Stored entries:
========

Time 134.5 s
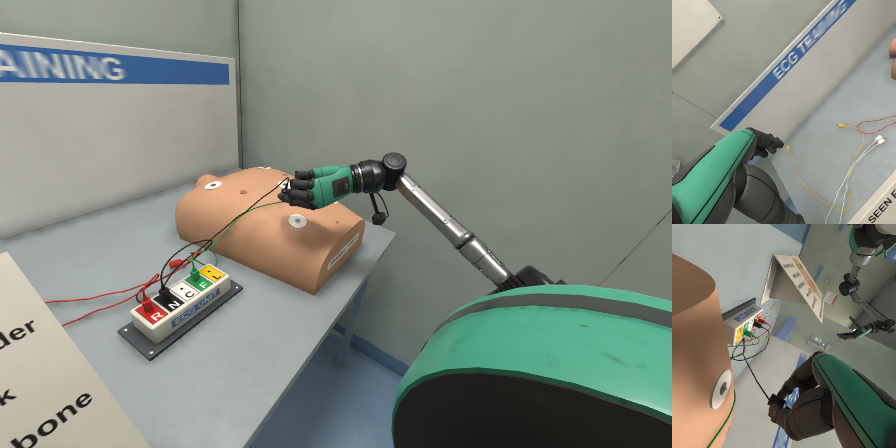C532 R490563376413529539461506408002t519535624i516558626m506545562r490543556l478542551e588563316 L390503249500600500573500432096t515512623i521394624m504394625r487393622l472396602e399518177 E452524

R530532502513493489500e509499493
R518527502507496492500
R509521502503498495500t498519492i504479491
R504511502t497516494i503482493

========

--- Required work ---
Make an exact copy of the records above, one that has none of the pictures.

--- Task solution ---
Time 134.5 s
C532 R490563376413529539461506408002t519535624i516558626m506545562r490543556l478542551e588563316 L390503249500600500573500432096t515512623i521394624m504394625r487393622l472396602e399518177 E452524

R530532502513493489500e509499493
R518527502507496492500
R509521502503498495500t498519492i504479491
R504511502t497516494i503482493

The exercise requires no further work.